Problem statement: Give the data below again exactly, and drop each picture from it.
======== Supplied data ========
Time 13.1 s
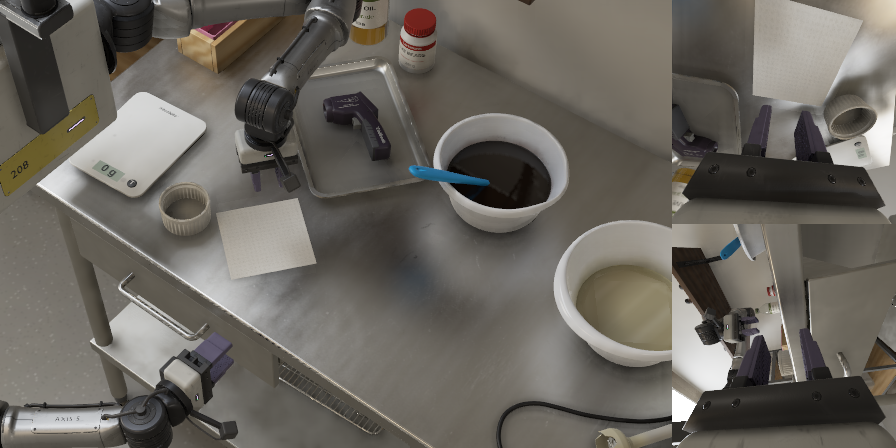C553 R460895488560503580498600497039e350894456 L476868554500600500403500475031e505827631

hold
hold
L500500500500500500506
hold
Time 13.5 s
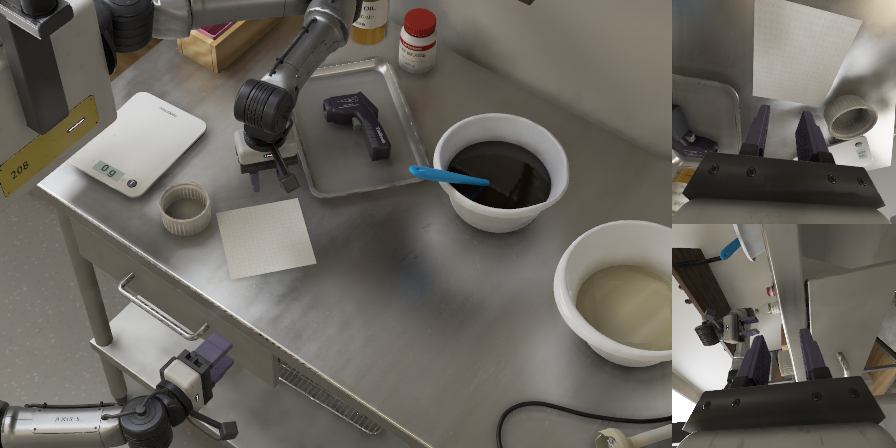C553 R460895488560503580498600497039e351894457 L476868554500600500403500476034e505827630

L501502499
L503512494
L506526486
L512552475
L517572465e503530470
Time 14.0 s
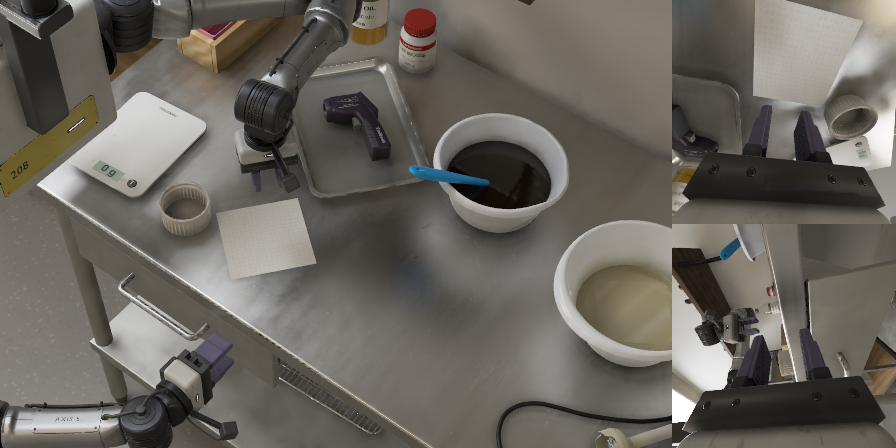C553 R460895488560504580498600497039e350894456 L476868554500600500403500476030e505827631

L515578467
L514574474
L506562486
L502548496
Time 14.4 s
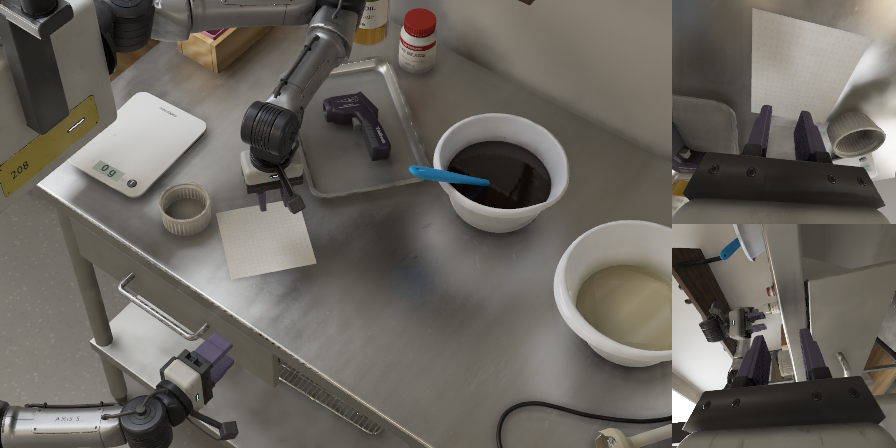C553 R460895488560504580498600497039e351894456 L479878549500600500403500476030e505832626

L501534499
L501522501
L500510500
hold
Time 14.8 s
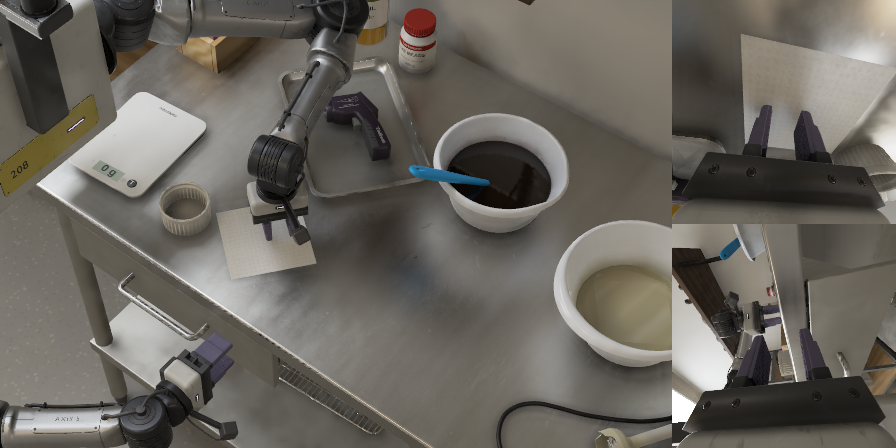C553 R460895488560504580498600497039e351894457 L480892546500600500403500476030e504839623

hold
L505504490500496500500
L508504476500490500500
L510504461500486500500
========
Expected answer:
Time 13.1 s
C553 R460895488560503580498600497039e350894456 L476868554500600500403500475031e505827631

hold
hold
L500500500500500500506
hold
Time 13.5 s
C553 R460895488560503580498600497039e351894457 L476868554500600500403500476034e505827630

L501502499
L503512494
L506526486
L512552475
L517572465e503530470
Time 14.0 s
C553 R460895488560504580498600497039e350894456 L476868554500600500403500476030e505827631

L515578467
L514574474
L506562486
L502548496
Time 14.4 s
C553 R460895488560504580498600497039e351894456 L479878549500600500403500476030e505832626

L501534499
L501522501
L500510500
hold
Time 14.8 s
C553 R460895488560504580498600497039e351894457 L480892546500600500403500476030e504839623

hold
L505504490500496500500
L508504476500490500500
L510504461500486500500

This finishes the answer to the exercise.